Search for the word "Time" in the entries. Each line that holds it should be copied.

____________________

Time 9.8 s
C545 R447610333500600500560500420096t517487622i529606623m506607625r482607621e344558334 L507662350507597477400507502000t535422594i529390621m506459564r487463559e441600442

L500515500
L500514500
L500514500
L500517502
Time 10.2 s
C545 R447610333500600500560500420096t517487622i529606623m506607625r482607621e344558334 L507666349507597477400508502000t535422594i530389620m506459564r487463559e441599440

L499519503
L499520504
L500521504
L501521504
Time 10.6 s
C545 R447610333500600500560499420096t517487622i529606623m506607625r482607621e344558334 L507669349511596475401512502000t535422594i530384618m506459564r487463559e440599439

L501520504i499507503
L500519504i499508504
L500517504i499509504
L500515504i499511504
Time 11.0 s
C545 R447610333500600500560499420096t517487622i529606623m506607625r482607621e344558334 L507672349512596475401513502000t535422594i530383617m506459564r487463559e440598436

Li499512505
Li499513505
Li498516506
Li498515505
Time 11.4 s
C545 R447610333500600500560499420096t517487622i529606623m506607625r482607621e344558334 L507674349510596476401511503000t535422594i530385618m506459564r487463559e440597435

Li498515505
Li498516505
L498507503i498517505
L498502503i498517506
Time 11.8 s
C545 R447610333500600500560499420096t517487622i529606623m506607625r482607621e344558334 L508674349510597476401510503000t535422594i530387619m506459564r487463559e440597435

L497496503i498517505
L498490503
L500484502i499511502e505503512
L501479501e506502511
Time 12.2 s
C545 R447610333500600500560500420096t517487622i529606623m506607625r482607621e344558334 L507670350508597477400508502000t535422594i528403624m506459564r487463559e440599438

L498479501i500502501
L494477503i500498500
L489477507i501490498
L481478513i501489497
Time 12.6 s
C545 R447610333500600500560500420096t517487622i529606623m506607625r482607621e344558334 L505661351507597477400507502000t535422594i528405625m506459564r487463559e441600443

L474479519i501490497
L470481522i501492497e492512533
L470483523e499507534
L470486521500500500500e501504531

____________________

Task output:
Time 9.8 s
Time 10.2 s
Time 10.6 s
Time 11.0 s
Time 11.4 s
Time 11.8 s
Time 12.2 s
Time 12.6 s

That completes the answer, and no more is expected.